Keepalive health check with WebSitePulse

The Keepalive health check is the only item in the error handling strategy that cannot be implemented by a log management tool such as Sumo Logic. For this one you’ll need another kind of product, capable of performing a periodic call to your service and notify you in case it’s down. One could be tempted to write a script to do this job, for example using PowerShell. I’d rather prefer a service such as WebSitePulse.com, which offers a much more robust solution than something I could build on my own:

24/7 remote monitoring “over the Internet”: to check if your servers are really available to your customers
Different worldwide locations: to double-check failures and avoid false-positives, and also to see what’s the end-to-end performance for users from different places
Multiple stations at diverse data centers: to enable high availability, so that if a primary server fails, one of the remaining servers will immediately take on the Keepalive health-check primary service

One of the WebSitePulse targets I have at work makes a request to an API every 5 minutes and it has been working for the last two years without interruptions. I receive an email when the API is down and other once it’s recovered. Also, I can suspend and resume the Keepalive health-check when there’s a planned downtime. Finally, WebSitePulse provides reporting about the availability of your service.

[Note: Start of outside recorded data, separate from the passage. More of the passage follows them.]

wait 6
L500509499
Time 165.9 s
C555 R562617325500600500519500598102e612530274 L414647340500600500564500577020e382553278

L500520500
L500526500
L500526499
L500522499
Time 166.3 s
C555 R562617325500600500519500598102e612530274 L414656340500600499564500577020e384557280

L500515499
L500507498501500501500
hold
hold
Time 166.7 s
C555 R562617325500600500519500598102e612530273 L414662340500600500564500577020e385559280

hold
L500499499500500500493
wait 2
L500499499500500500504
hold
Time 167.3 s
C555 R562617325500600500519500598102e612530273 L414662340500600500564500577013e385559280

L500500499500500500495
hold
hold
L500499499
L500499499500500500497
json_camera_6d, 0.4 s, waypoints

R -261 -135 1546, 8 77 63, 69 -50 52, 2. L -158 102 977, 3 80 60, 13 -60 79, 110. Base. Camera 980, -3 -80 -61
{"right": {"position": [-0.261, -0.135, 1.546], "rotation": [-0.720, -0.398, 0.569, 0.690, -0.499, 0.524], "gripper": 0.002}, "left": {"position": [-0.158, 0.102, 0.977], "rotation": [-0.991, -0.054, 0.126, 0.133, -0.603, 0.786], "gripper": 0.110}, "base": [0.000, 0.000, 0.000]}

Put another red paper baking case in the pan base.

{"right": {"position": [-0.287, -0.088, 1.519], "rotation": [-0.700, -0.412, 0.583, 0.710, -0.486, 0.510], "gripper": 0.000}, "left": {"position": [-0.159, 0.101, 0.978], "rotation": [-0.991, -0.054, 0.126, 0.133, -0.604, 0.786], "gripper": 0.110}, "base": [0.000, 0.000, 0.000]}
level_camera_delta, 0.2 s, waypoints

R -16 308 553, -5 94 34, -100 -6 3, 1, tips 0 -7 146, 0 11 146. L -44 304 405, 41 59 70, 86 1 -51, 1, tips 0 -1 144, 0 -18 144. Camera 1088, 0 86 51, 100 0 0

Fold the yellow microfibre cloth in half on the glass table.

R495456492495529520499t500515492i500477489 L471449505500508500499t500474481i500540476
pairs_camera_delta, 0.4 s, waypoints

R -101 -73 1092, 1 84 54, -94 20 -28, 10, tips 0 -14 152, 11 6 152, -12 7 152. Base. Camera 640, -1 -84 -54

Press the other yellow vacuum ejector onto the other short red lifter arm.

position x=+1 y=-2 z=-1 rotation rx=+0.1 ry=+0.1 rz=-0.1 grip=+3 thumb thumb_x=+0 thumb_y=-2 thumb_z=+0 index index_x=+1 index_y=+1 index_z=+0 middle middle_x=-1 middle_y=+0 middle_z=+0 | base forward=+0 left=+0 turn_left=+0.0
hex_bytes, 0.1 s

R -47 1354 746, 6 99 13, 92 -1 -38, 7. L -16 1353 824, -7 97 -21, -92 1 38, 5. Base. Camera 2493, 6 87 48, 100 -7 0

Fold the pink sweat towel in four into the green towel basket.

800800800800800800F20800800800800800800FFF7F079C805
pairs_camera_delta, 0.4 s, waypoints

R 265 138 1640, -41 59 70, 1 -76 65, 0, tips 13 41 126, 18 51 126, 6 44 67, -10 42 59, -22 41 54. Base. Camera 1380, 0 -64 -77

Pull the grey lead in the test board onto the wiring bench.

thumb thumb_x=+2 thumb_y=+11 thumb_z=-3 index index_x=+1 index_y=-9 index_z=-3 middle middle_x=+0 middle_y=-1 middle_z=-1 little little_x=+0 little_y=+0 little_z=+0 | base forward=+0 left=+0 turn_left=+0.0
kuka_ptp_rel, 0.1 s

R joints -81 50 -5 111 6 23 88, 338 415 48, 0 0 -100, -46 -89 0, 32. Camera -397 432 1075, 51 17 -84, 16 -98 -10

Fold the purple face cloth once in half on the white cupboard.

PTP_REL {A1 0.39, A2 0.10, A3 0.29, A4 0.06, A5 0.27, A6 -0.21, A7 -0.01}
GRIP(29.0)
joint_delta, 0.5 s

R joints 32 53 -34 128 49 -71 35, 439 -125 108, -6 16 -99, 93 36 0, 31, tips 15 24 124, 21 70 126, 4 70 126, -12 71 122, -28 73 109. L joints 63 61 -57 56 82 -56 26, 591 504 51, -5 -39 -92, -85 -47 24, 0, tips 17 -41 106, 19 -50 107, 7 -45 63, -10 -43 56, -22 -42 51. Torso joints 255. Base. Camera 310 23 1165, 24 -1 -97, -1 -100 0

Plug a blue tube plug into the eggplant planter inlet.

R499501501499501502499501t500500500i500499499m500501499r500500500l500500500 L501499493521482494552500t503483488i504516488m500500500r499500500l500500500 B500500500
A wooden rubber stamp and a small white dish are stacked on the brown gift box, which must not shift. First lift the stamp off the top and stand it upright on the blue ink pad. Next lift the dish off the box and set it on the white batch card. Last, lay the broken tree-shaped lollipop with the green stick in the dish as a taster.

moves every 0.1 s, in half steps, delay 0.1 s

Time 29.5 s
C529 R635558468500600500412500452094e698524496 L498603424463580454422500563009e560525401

Do I have an error handling strategy?

Finally, I came up with a last tool which is a checklist that can be used to assess the error handling strategy in an existing application, or even in something you’re building from scratch and want to ensure you have the error handling covered:

Do I have a single point of access to query and analyze the logs?
Am I able to check the main performance metrics in real-time?
Do I get notified when my app is working under the performance baseline?
Do I get notified when there is an error?
Do I get notified when my app is down?

To sum up, doing an estimate of how much money an error in your application might cost for your particular case is not an easy task. Beyond that specific number, I believe that the key of an error handling strategy is that ourselves, the developers (or any other role involved in building software), be aware of what impact an error in our systems can cause. At the end of the day, leveraging at least some of the error handling strategy elements not only will reduce the money loss but also will help to raise the quality bar of your system.